Thanks for your feedback.

Let's rethink architecture before creating a chaos ;-):

o get_prices: factor out into dedicated prices API o plot_chart o draw_calendar

That prices API would enable others to create things we do not even dream of. Can't say when I will devote my time on the prices API.

btw: would it be a prices API or a Sparpreis API only?

benjaminweb commented 5 years ago

Update

ø get_prices: factor out into dedicated prices API ø plot_chart: renewed ø draw_calendar (segment): all routes (except /stationId) return HTML by default, json if Accept: application/json is part of headers

=> what's next?

Conceptualise entry page with search boxes, similar to bahn.guru's root page.

What's the coverage of the connections?

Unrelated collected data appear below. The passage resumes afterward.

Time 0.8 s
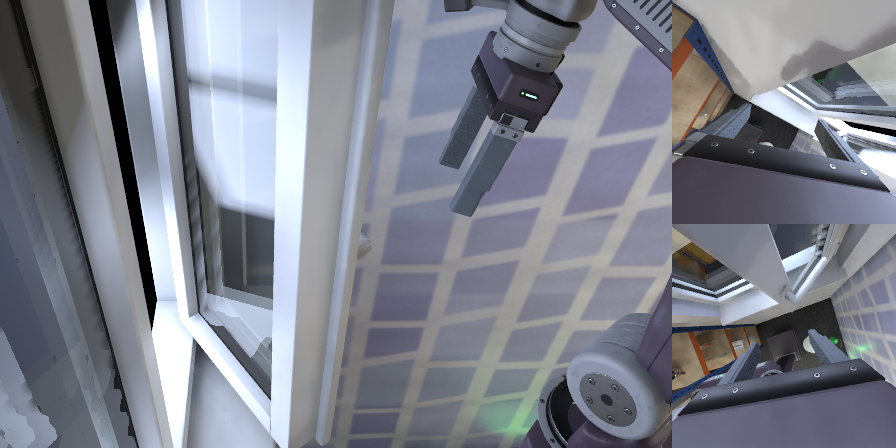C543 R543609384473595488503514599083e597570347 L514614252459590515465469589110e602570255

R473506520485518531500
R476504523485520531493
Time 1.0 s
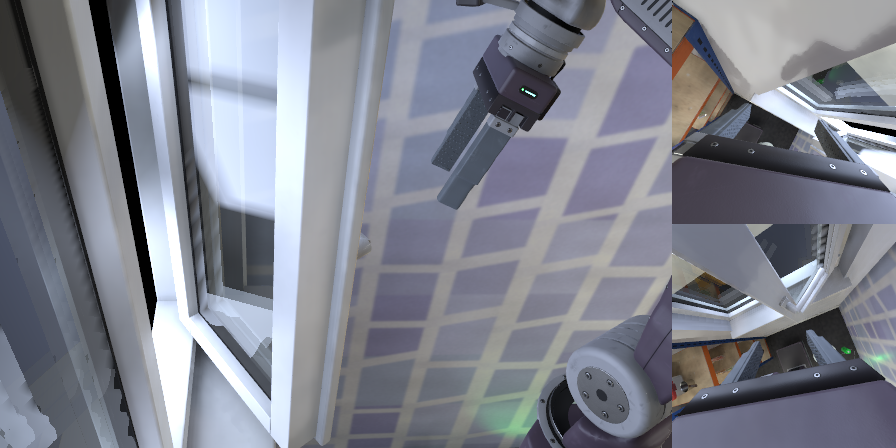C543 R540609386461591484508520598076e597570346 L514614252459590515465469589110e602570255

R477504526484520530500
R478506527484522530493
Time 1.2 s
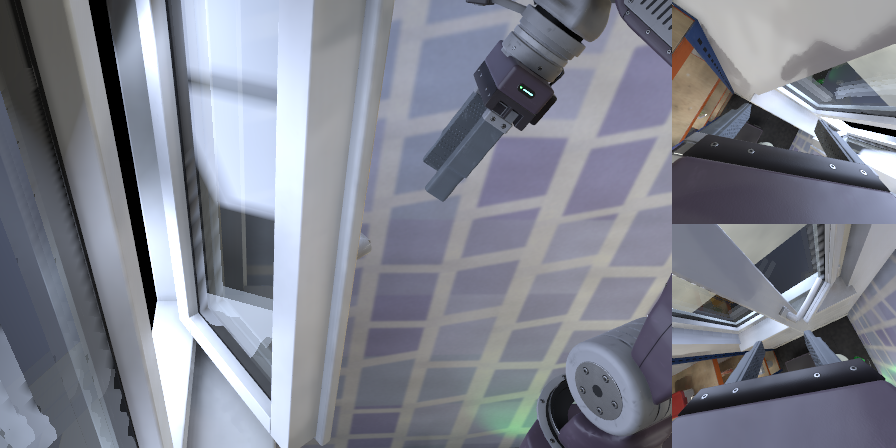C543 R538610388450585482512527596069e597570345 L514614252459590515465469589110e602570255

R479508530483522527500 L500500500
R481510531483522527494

All or only sparpreise?

benjaminweb commented 5 years ago

Update: Version 0.1.8.1 of sparpreis-api

https://bahn.jetzt

TODO:

nepumuk-fs commented 2 years ago

@juliuste ”since people are often looking for the lowest possible price, displaying the median price probably wouldn't help them. But it might make sense to have some other form of sorting, e.g. considering not only the price but the price per travel time (price maybe squared). I will think about this again.“ @derhuest That graph thing seems to go off course…

What about showing the cheapest price with its (shortest) travel time and the shortest travel time with its (cheapest) price?